Nach einem Jahr Pandemie zeichnet sich für Wissenschaft und Medizin ein immer deutlicheres Bild davon, wie das Immunsystem Menschen vor SARS-CoV-2 schützt. Zwei Akteure spielen dabei eine zentrale Rolle: Antikörper und T-Killerzellen. Während Antikörper direkt an Viren andocken, um diese unschädlich zu machen, erkennen T-Killerzellen virale Eiweiß-Fragmente auf infizierten Zellen. Sie stoppen die Vermehrung der Viren indem sie die befallenen Zellen abtöten.

Mutationen vs. T-Killerzellen

Mutationen an Oberflächenproteinen der Viren – die berühmten Spikes von SARS-CoV-2 – können die Antikörper-Immunantwort schwächen. Ein Team am CeMM – Forschungszentrum für Molekulare Medizin der Österreichischen Akademie der Wissenschaften (ÖAW) und der Medizinischen Universität Wien hat nun untersucht, ob solche Mutationen auch T-Killerzellen in ihrer Funktion beeinträchtigen.

Die Wissenschaftler/innen haben sich dafür angesehen, inwiefern mutierte Virusproteine von T-Killerzellen erkannt werden. Die entscheidenden Regionen sind dabei „T-Zell-Epitope“. Das sind Strukturen an der Außenseite von Zellen, die in der Lage sind, fremde Proteine der Abwehrmaschinerie zu präsentieren. „Viele Mutationen in SARS-CoV-2 sind nun tatsächlich in der Lage die T-Zell-Epitope so zu verändern, dass sie von den T-Killerzellen nicht mehr erkannt werden, wie wir mithilfe bioinformatischer und biochemischer Untersuchungen sowie Laborexperimenten mit Blutzellen von COVID-19-Patienten zeigen konnten“, fasst Letztautor Andreas Bergthaler von der ÖAW zusammen.

Fokus auf Spike-Protein könnte zu wenig sein

Bei einer natürlichen Infektion mit SARS-CoV-2 kann die körpereigene Immunabwehr auf alle 26 Proteine des Virus mit zahlreichen Epitopen reagieren. Mit bis zu sechs Epitopen aktivieren befallene Zellen die T-Killerzellen, wenn das Virus mittels Spike-Protein angedockt hat.

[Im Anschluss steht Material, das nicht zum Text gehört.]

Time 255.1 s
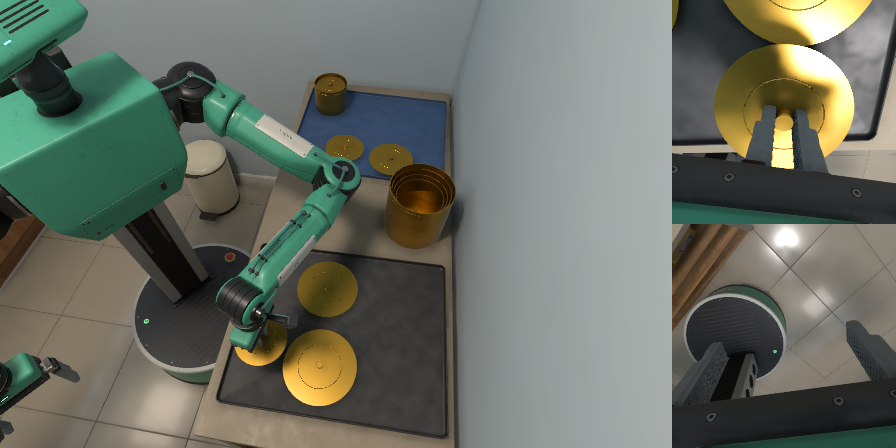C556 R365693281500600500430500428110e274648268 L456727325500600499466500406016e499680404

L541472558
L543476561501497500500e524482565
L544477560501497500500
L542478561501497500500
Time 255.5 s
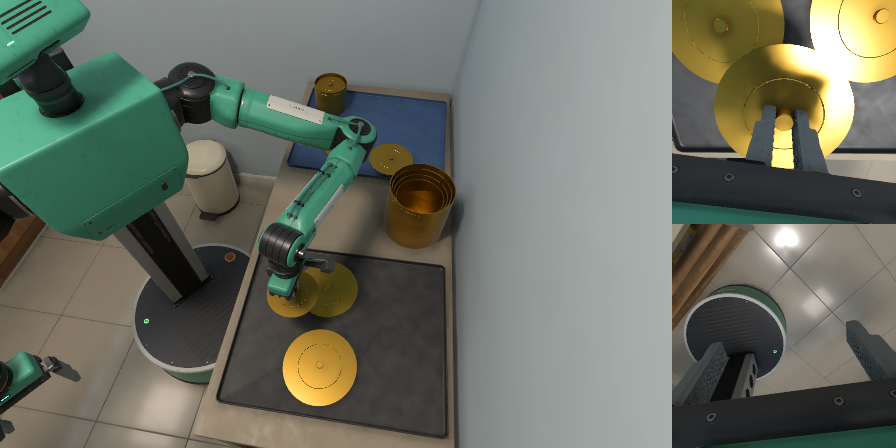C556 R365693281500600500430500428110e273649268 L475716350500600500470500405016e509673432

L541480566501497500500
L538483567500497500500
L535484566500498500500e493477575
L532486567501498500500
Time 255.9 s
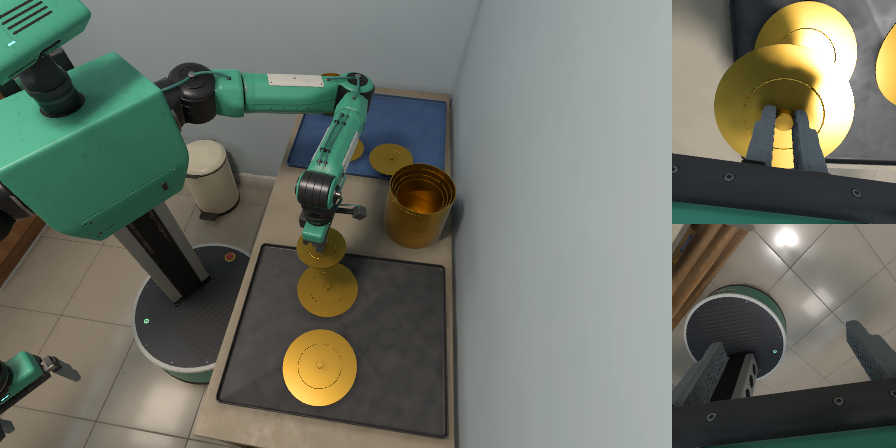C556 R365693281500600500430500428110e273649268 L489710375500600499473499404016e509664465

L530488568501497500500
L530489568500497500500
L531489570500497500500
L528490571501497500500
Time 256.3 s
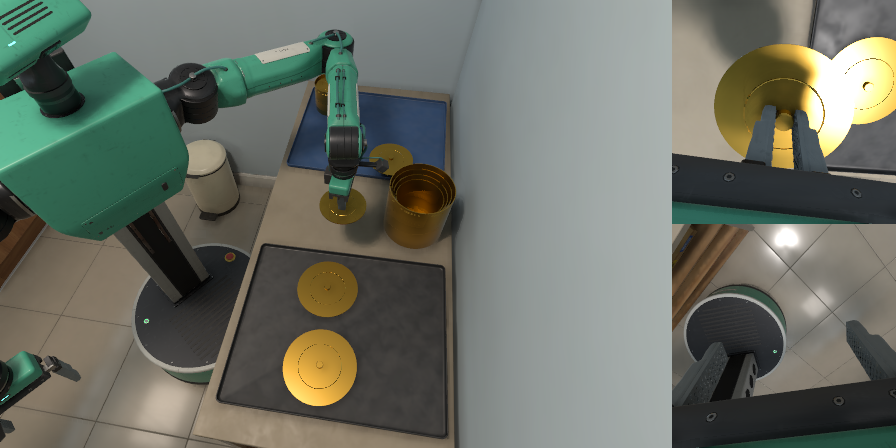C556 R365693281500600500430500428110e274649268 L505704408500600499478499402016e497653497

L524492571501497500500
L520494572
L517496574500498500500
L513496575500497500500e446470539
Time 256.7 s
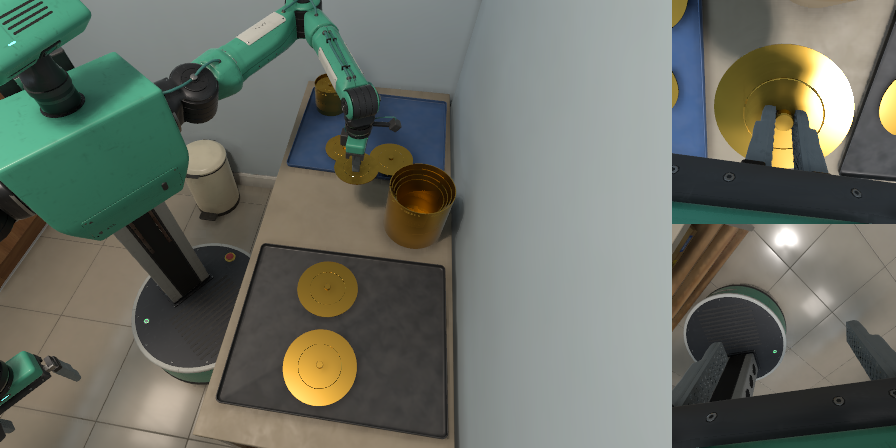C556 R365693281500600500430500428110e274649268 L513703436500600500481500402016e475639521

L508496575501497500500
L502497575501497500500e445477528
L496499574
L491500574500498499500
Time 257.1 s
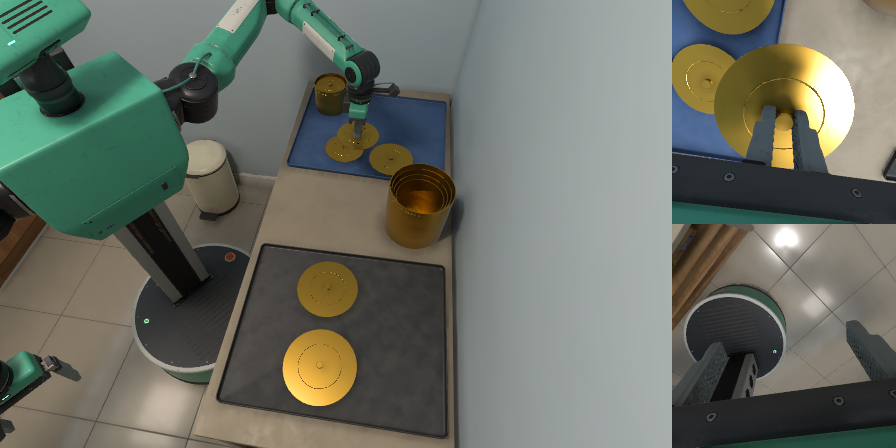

Unabhängig von einer längerfristigen Immunisierung, deren Grundlage Antikörper gegen dieses Spike-Protein sind, müssen die T-Killerzellen rasch auf die Epitope reagieren. Für eine effektive Immunantwort durch T-Killerzellen braucht es also „Breitband-Infos“ über möglichst viele Proteine des Virus.

Diesen umfassenden Virusprotein-Cocktail kann eine Impfung schwer leisten. Aktuell richten sich die meisten Impfstoffe gegen SARS-CoV-2 ausschließlich gegen das Spike-Protein. „Mutiert nun das Virus in einer dieser wenigen Epitop-Regionen, steigt das Risiko, dass die infizierten Zellen nicht von den T-Killerzellen erkannt werden. Vor allem für die Weiterentwicklung der Impfstoffe müssen wir daher genau im Auge behalten, wie das Virus mutiert und welche Mutationen sich global durchsetzen“, so die Letztautor/innen Johannes Hupe und Judith Aberle von der MedUni Wien. Dennoch haben Wissenschaftler/innen keinen Grund zur Annahme, dass sich SARS-CoV-2 der Immunantwort des Menschen komplett entziehen könnte. Auch gebe es aktuell kaum Hinweise, dass sich Mutationen in T-Killerzell-Epitopen verstärkt verbreiten.

Doch die Resultate derin Science Immunology publizierten Studie geben wichtige Einblicke, wie SARS-CoV-2 mit dem Immunsystem interagiert. „Darüber hinaus hilft dieses Wissen bei der Entwicklung von effektiveren Impfstoffen mit dem Potenzial, möglichst viele T-Killerzellen über eine Vielzahl von Epitopen zu aktivieren. Ziel sind dabei Impfstoffe, die neutralisierende Antikörper und T-Killerzellen-Antworten für einen möglichst breiten Schutz auslösen“, so die Studienautor/innen.

 

AUF EINEN BLICK

Publikation:

„SARS-CoV-2 mutations in MHC-I restricted epitopes evade CD8+ T cell responses“, Benedikt Agerer, Maximilian Koblischke, Venugopal Gudipati et al., Science Immunology, 2021
DOI: 10.1126/sciimmunol.abg6461

Förderung:

Die Studie wurde unterstützt durch den Wiener Wissenschafts- und Technologiefonds (WWTF), den Österreichischen Wissenschaftsfonds (FWF), die Österreichische Akademie der Wissenschaften, den Medizinisch-Wissenschaftlichen Fonds des Bürgermeisters der Stadt Wien sowie durch das European Research Council (ERC).